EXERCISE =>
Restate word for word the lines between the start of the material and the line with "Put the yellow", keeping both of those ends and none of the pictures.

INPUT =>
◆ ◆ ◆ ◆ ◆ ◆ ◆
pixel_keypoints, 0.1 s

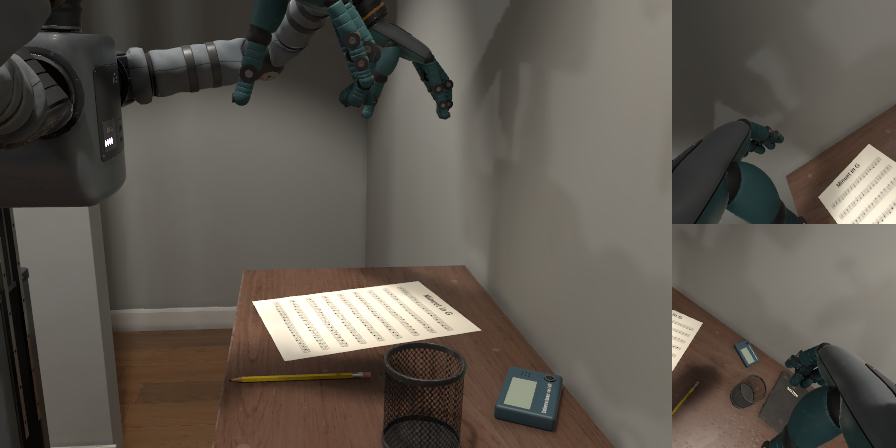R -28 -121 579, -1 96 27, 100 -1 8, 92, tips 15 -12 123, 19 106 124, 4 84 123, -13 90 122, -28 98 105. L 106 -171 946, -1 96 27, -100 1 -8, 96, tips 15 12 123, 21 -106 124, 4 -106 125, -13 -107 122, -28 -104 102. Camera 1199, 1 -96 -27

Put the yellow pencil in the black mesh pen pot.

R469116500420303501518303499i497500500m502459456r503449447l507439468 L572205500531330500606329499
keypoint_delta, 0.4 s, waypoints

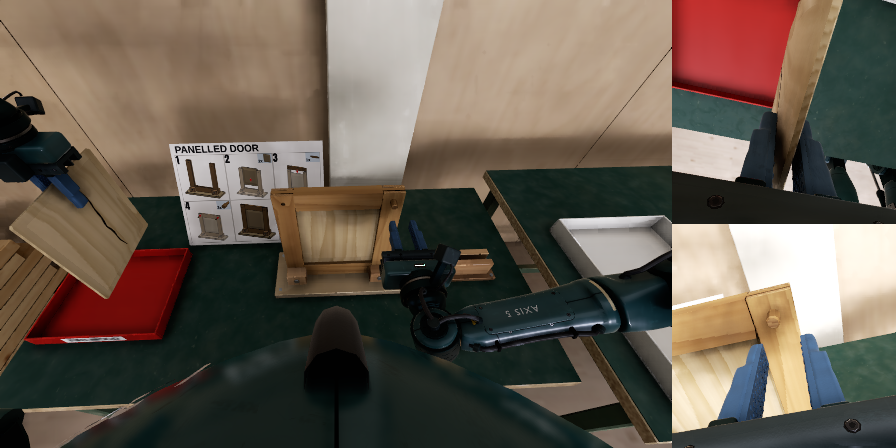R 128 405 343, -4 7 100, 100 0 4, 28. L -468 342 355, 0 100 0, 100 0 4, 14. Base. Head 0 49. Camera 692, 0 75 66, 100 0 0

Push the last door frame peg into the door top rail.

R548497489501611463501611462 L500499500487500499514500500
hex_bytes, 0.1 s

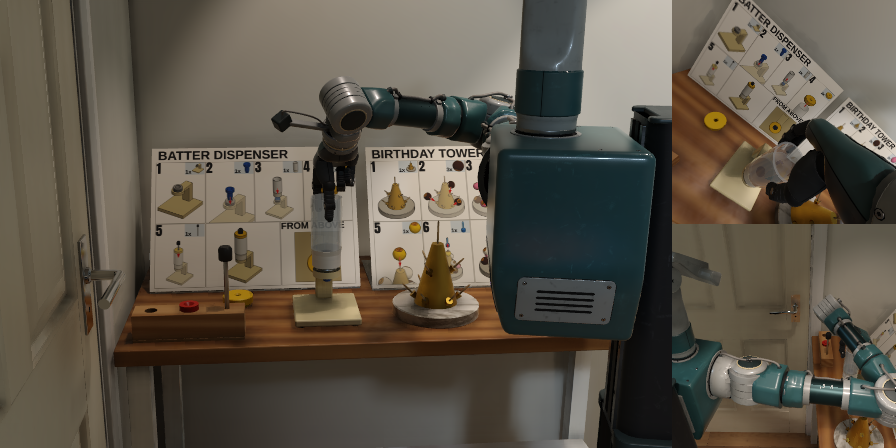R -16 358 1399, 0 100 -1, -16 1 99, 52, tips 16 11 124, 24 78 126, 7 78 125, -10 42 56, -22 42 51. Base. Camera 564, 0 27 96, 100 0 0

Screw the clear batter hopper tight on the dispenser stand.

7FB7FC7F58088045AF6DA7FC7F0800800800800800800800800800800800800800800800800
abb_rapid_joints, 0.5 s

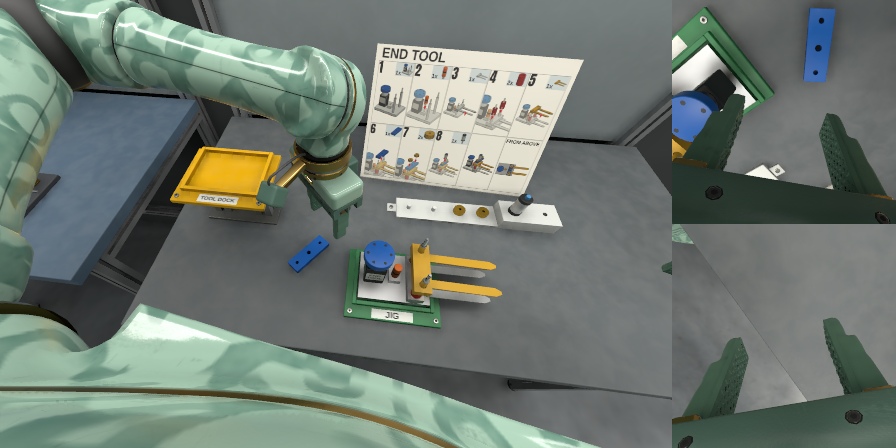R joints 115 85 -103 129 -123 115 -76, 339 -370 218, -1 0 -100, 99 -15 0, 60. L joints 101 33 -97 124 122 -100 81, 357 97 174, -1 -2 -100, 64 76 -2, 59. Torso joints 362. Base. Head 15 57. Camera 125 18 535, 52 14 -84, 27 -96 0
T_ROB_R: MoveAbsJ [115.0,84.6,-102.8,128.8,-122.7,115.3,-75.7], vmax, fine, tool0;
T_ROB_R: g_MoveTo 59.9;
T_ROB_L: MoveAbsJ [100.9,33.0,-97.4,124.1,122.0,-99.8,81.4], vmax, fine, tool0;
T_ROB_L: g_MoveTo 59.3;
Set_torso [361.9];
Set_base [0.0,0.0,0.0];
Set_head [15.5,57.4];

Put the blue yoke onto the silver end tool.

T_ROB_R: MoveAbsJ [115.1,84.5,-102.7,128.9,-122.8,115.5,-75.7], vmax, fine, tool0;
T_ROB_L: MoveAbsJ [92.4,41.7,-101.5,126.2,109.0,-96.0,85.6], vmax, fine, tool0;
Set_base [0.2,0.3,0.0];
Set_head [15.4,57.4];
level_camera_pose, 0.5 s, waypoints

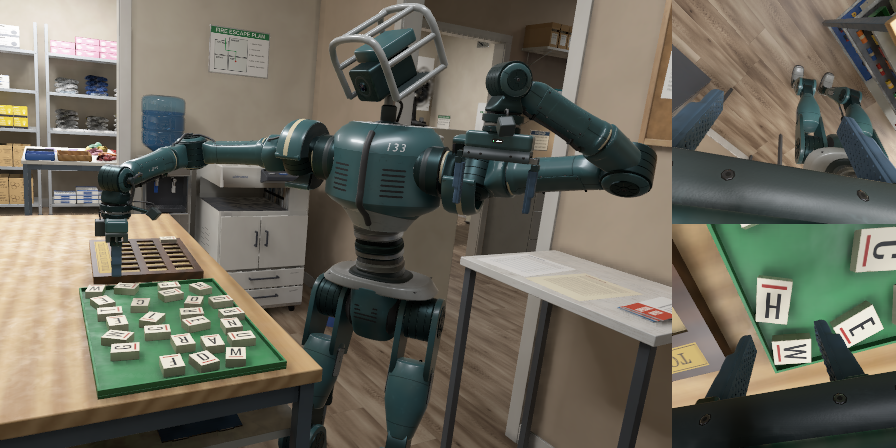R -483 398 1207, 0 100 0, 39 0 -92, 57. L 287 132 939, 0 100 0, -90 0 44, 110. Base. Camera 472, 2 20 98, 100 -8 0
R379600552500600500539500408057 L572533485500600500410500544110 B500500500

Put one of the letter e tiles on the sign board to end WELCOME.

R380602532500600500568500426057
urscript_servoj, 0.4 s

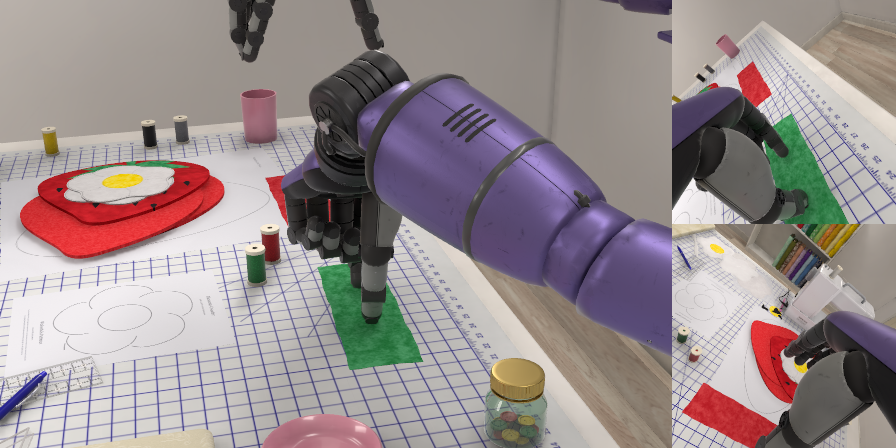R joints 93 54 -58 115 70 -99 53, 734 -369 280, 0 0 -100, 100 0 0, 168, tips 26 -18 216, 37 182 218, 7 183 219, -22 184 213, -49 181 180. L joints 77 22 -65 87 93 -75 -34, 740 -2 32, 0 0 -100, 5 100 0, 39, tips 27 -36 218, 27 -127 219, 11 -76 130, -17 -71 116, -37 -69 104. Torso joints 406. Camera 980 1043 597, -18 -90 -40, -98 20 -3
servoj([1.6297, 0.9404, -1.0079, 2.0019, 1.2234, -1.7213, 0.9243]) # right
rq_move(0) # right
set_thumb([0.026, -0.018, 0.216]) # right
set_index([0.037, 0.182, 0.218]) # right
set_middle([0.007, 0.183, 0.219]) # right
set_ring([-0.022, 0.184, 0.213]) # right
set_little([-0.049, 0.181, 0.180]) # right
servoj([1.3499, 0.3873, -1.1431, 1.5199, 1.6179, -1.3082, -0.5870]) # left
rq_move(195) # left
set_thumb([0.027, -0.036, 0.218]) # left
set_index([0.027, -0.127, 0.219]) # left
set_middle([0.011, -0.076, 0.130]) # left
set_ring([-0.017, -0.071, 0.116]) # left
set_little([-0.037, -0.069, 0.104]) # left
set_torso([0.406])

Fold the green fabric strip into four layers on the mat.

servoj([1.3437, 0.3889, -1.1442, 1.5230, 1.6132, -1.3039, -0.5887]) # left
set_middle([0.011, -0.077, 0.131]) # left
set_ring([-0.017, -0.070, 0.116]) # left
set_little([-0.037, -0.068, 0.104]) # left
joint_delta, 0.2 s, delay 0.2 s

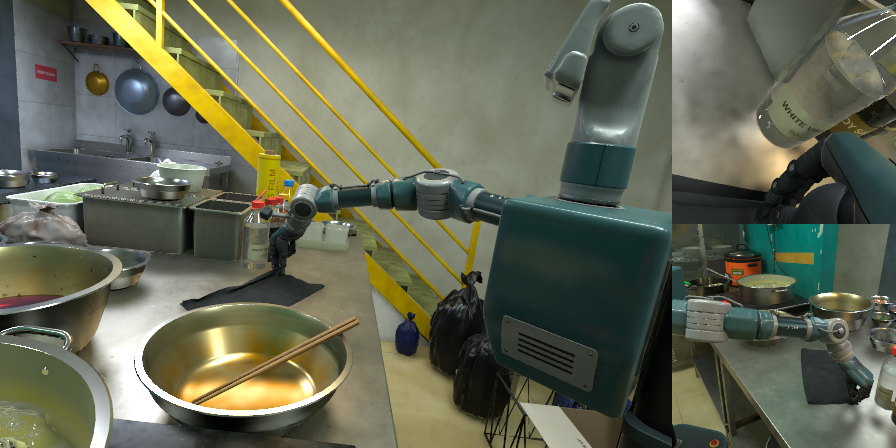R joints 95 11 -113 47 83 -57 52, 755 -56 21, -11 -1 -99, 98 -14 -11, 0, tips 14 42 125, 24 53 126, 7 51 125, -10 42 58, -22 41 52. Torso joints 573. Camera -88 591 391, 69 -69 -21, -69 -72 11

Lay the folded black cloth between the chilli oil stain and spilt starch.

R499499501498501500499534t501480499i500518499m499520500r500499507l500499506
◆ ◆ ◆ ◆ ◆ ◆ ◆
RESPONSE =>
pixel_keypoints, 0.1 s

R -28 -121 579, -1 96 27, 100 -1 8, 92, tips 15 -12 123, 19 106 124, 4 84 123, -13 90 122, -28 98 105. L 106 -171 946, -1 96 27, -100 1 -8, 96, tips 15 12 123, 21 -106 124, 4 -106 125, -13 -107 122, -28 -104 102. Camera 1199, 1 -96 -27

Put the yellow pencil in the black mesh pen pot.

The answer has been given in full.